- World Alternative Media Published on Jun 18, 2019
Josh Sigurdson talks with author and economic analyst John Sneisen about the most recent move by Deutsche Bank as they desperately attempt to avoid collapse. Like so many banks before them including several in Cyprus which no longer exist, Deutsche Bank is now creating a “bad bank.” In order to overhaul their trading operations, they will create this “bad bank” as a means to hold tens of billions of Euros of non-core assets. This will also mean they will be shrinking or ending equity and rates trading operations outside of Europe.
The bank has steadily seen all time low share prices since 2008. They’ve been downgraded by the S&P, they’ve been acting on laying off one in ten workers, they’ve had to redo their living will test for the Federal Reserve, they’ve been caught in countless scandals and have also been caught spoofing gold and silver markets.
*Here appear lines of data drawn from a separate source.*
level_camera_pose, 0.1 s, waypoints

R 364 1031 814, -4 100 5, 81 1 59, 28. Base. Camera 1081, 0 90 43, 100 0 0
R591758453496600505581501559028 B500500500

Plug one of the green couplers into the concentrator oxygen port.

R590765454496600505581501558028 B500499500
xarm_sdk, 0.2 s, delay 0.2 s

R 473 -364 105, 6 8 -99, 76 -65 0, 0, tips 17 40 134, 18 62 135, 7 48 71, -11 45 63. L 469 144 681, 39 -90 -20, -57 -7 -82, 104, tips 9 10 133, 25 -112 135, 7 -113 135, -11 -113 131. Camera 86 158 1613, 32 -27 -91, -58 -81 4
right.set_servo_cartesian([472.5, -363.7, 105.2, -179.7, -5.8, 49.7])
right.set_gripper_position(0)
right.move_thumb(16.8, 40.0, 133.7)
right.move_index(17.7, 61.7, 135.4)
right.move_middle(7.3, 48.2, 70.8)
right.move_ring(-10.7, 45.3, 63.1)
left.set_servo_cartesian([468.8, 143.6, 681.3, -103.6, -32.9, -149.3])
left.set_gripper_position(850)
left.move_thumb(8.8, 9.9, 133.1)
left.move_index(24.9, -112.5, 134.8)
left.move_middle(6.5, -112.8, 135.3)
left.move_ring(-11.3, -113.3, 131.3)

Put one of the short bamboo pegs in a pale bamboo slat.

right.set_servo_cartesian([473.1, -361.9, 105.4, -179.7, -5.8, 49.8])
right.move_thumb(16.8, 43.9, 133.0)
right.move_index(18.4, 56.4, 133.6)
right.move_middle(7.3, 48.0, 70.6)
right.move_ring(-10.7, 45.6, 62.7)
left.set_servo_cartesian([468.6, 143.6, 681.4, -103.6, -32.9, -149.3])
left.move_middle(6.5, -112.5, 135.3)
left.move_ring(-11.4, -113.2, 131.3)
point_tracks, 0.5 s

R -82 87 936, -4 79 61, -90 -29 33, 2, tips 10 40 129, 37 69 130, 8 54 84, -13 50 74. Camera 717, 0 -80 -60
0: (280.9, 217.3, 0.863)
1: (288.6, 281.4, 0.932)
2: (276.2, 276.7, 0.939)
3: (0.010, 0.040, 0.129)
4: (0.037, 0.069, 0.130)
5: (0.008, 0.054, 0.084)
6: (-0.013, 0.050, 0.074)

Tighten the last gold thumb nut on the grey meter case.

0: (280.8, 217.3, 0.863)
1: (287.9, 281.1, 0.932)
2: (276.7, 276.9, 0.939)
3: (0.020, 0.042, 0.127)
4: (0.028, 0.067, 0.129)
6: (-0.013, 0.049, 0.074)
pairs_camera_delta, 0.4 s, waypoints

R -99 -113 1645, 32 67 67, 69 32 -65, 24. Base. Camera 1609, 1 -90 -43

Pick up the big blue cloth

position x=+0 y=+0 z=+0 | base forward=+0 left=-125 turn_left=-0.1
Essentially the bank is on its last legs and they will be one of the world’s biggest dominoes to fall into the global collapse on our doorstep. When Deutsche Bank goes, we can expect many banks to go and they are doing everything in their power to stay on their feet. But with a more than 40 trillion dollar derivatives exposure and a Germany GDP of 3.5 trillion dollars and shrinking, there is only one place Deutsche Bank can go… Down.